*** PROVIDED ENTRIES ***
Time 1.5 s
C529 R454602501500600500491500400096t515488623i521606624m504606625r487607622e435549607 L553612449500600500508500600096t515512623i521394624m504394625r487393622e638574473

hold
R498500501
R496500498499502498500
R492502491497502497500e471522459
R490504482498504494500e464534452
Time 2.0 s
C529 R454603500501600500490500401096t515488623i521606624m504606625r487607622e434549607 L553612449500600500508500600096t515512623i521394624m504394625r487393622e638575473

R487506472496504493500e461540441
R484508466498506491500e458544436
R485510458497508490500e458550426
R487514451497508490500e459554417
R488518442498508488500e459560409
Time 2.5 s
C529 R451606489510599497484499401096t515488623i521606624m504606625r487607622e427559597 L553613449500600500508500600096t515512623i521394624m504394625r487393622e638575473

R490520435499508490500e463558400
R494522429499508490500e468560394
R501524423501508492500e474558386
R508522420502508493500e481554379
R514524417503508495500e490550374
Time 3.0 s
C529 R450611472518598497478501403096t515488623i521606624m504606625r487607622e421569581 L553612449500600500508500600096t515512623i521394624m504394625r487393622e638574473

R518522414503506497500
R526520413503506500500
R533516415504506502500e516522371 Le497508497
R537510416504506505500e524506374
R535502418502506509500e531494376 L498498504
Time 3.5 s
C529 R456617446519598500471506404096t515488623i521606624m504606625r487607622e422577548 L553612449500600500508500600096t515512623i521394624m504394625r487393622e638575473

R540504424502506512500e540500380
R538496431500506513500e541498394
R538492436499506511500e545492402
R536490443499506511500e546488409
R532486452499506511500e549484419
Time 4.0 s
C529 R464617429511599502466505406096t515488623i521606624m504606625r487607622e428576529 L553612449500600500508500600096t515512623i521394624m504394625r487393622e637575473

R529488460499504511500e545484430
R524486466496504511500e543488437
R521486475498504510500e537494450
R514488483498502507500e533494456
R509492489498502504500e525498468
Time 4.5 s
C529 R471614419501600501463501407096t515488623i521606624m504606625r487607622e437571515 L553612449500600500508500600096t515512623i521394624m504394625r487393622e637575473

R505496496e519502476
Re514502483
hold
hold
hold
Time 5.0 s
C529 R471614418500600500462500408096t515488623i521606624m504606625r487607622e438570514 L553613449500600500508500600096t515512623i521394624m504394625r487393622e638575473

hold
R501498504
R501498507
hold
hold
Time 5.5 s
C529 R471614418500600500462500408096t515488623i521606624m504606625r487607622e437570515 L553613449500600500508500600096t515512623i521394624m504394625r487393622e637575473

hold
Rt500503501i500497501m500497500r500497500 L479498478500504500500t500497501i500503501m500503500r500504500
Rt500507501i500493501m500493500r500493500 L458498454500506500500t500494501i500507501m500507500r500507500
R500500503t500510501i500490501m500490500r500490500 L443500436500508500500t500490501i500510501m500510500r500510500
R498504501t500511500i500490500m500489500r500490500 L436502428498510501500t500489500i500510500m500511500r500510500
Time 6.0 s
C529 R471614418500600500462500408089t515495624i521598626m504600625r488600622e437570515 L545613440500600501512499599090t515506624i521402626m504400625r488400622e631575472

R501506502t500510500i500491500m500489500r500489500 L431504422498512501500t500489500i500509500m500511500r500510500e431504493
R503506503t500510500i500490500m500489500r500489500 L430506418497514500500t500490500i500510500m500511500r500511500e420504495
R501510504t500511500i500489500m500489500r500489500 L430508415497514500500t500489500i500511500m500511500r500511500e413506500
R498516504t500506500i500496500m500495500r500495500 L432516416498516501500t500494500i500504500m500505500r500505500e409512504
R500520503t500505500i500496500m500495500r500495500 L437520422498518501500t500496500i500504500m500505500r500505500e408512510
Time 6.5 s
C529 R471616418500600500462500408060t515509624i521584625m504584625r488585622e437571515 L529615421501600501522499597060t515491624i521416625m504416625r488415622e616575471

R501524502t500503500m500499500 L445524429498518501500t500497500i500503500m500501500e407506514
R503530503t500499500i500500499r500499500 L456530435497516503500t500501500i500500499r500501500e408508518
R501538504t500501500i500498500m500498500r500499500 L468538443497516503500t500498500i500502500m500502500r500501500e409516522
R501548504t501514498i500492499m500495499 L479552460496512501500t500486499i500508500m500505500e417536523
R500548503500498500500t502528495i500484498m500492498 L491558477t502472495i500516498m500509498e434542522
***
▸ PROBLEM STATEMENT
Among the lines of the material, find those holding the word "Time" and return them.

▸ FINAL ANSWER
Time 1.5 s
Time 2.0 s
Time 2.5 s
Time 3.0 s
Time 3.5 s
Time 4.0 s
Time 4.5 s
Time 5.0 s
Time 5.5 s
Time 6.0 s
Time 6.5 s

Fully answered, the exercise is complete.